Sweat beaded across my forehead and dampened the back of my neck, yet I couldn’t pull the hoodie tight enough. The ground was covered in a thick layer of fluffy snow. That would have been odd enough considering it was only September, but even stranger was the snow’s color. Green and a bit stringy. Snow-grass.
“Ready?” Kale stepped up beside me.
I pulled the hood over my head and tucked the sleeves over my fingertips, nodding. Words were painful and took too much effort. I’d been sucking on razor blades. That was the only explanation. I forced myself to swallow, tasting their metallic tang. Like that funky aftertaste you get when carrots aren’t quite ripe—only with razor-y sharpness.
Ginger stood in front of me. Her eyes seemed bigger than normal, and her voice echoed just a little. “Jade will go in behind you. In case something happens, I want her there.”
In case something happens. That must mean in case I didn’t make it. I wanted to argue that Kale could easily carry my corpse back—but then remembered he couldn’t. Not if they wanted something to bury. Somehow it wouldn’t be fair to hand me over to Mom as a pile of ash. Here’s your daughter, Sue. Sorry about the mess—I should have brought a Tupperware container.
The scene brought an insane giggle to my lips. They all turned to stare.
“We need to hurry,” Mom said, reaching for my face. I batted her hand away. She was going to pull my hair out. I just knew it. I refused to die bald.
“Dez, can you walk?” Kale’s voice.
Something deep inside me stirred. Kale wouldn’t steal my hair. He wouldn’t feed me razor blades. I nodded, letting him wrap his arm around my shoulders and steer me to the path.
The walk down the hill was surreal for some reason. It might have been trying to walk in the weird, sludge-like snow-grass, or it might have been the feeling that it wasn’t really me. Like I was there doing it but also there watching it as a spectator. Like a movie with really bad camera angles. Several times my legs gave out. Kale caught me carefully just before I toppled into the snow-grass. I was thankful. It smelled bad, and I was sure it’d stain. I didn’t want to ruin Meela’s sweatshirt.
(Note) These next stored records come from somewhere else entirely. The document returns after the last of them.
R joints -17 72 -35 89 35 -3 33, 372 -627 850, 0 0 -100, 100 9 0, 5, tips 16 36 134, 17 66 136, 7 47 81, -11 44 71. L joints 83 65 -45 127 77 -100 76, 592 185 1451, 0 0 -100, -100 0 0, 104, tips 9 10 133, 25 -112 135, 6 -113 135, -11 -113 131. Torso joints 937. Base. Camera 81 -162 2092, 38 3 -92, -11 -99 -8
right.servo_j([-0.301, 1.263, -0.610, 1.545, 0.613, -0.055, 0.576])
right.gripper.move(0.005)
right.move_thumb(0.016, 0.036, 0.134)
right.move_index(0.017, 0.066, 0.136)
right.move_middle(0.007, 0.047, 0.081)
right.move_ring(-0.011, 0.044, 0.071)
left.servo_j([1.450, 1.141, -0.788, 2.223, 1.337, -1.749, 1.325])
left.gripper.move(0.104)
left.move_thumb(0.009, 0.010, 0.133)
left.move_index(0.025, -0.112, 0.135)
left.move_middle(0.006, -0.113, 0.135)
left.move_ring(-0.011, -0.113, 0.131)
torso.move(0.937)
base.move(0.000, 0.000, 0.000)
We made it down the hill to the cliffs in no time, which was a little disappointing. As I stood there, something poked me. Something I was supposed to remember. I’d caught a glimmer of it here and there as we made our way down the path, but no matter how hard I chased it, the thing always skated just out of reach.
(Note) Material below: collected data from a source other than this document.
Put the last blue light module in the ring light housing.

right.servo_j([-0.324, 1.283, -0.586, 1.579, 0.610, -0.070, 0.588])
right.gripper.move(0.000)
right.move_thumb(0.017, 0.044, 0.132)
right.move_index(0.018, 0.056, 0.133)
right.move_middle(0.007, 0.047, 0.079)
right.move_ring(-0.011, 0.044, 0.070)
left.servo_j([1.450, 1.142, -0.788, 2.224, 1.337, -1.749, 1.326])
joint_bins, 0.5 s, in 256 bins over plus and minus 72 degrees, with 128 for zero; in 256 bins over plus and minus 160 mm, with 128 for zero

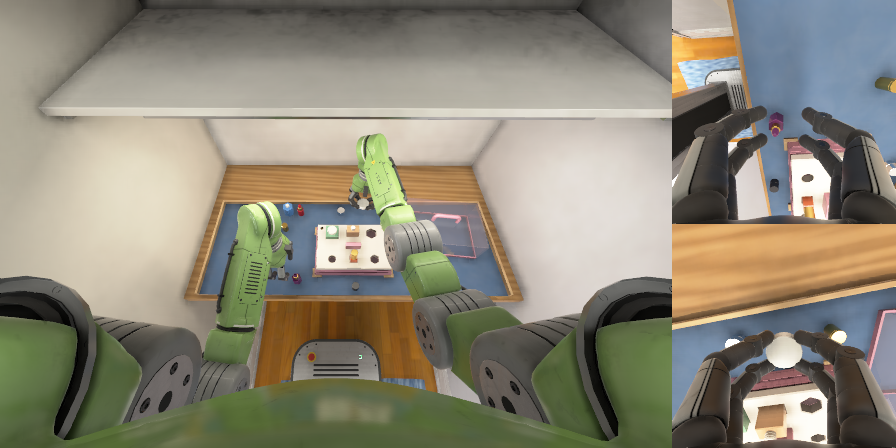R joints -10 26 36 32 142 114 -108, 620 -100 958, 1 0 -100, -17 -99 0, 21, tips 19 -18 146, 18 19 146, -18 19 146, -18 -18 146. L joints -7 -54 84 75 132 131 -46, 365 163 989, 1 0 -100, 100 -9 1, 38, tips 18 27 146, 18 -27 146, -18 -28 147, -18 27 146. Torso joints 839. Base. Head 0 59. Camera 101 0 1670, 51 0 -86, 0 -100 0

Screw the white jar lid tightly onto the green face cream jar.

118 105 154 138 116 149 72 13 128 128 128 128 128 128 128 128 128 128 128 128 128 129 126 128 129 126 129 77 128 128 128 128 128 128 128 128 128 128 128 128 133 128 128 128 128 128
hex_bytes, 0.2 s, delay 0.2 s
Wrinkled hands. Green ink. Urgent teeth. No. That wasn’t right. Not urgent teeth. Urgent instructions. Wait till you’re there. Then look. Shaking, I slipped my hand into the right front pocket of the hoodie, pulling out the small note Ginger had slipped me before we’d left the cabin. As soon as Kale turned away for a second, I flipped it open.
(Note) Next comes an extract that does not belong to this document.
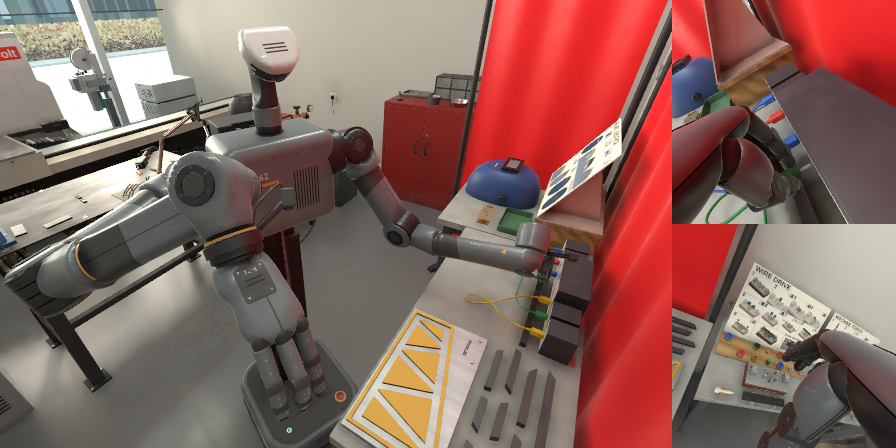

At first I couldn’t read it. The words on the paper blurred and jumped around. When they finally stayed still for a moment, I saw two simple words. That’s all. Two words that made my pulse pound stronger and the blood in my veins turn to ice.
I’m sorry.
“Kale,” I whispered, swallowing the impossibly large lump in my throat. My voice sounded funny. Small. Garbled. I hoped he could understand. “Do you love me?”
He tensed. “You know that I do.”
I held my breath for a moment to keep from panicking. Reality wasn’t just fraying at the edges anymore, it was splitting right down the middle. I had to keep it together. Just a little bit longer. “If you love me, then you’ll do something for me, right?”